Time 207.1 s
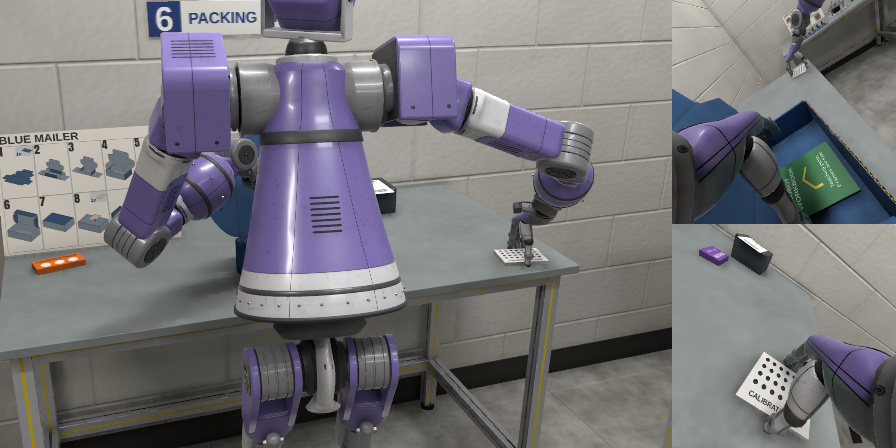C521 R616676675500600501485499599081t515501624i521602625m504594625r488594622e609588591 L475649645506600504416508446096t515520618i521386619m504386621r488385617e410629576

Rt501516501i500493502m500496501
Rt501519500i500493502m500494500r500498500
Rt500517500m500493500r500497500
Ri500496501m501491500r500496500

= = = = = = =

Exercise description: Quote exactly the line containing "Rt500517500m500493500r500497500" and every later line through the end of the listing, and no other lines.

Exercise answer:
Rt500517500m500493500r500497500
Ri500496501m501491500r500496500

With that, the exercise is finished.